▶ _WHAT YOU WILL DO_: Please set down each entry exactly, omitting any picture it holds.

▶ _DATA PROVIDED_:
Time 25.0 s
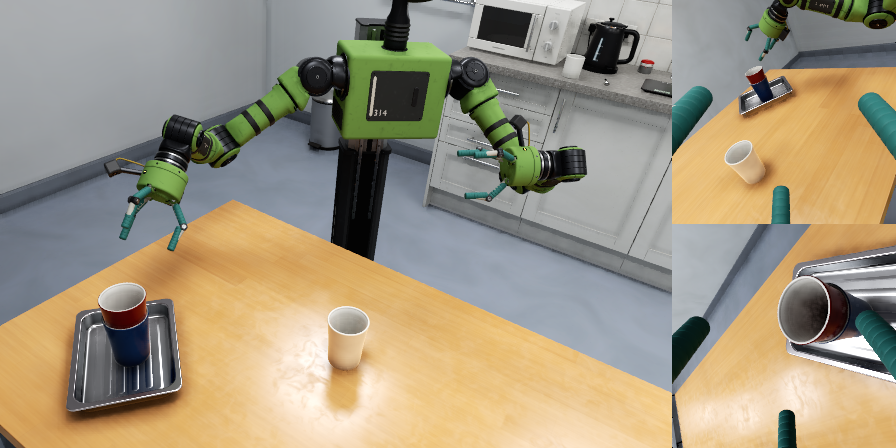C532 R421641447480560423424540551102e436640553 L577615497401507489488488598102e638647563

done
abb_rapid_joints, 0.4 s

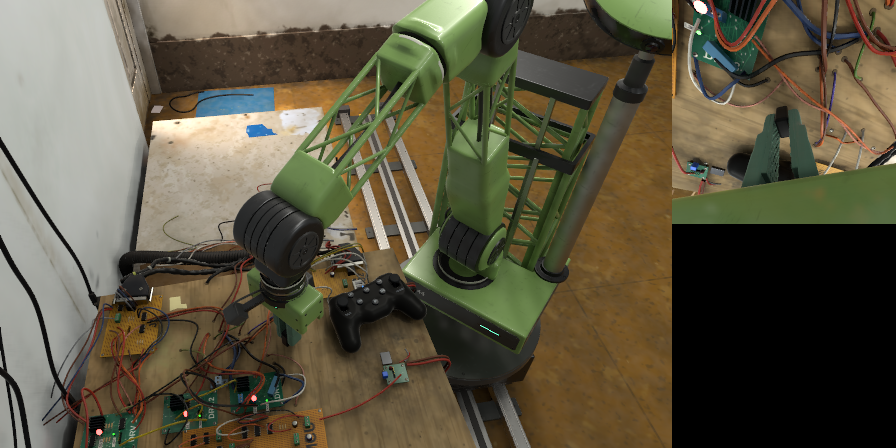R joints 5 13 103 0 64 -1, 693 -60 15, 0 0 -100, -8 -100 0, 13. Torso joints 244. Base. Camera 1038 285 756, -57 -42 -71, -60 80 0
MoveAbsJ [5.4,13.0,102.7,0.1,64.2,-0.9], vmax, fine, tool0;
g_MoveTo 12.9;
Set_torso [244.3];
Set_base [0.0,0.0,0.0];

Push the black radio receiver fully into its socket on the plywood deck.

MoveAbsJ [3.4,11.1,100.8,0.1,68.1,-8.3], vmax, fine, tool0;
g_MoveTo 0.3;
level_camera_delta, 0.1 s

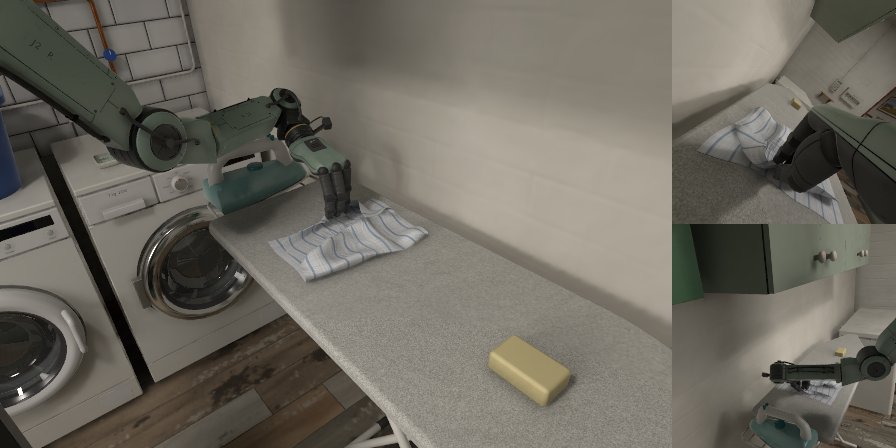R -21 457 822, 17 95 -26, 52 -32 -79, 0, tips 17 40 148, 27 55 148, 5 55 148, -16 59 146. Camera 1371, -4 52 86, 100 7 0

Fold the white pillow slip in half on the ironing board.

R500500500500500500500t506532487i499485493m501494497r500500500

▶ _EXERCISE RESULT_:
Time 25.0 s
C532 R421641447480560423424540551102e436640553 L577615497401507489488488598102e638647563

done
abb_rapid_joints, 0.4 s

R joints 5 13 103 0 64 -1, 693 -60 15, 0 0 -100, -8 -100 0, 13. Torso joints 244. Base. Camera 1038 285 756, -57 -42 -71, -60 80 0
MoveAbsJ [5.4,13.0,102.7,0.1,64.2,-0.9], vmax, fine, tool0;
g_MoveTo 12.9;
Set_torso [244.3];
Set_base [0.0,0.0,0.0];

Push the black radio receiver fully into its socket on the plywood deck.

MoveAbsJ [3.4,11.1,100.8,0.1,68.1,-8.3], vmax, fine, tool0;
g_MoveTo 0.3;
level_camera_delta, 0.1 s

R -21 457 822, 17 95 -26, 52 -32 -79, 0, tips 17 40 148, 27 55 148, 5 55 148, -16 59 146. Camera 1371, -4 52 86, 100 7 0

Fold the white pillow slip in half on the ironing board.

R500500500500500500500t506532487i499485493m501494497r500500500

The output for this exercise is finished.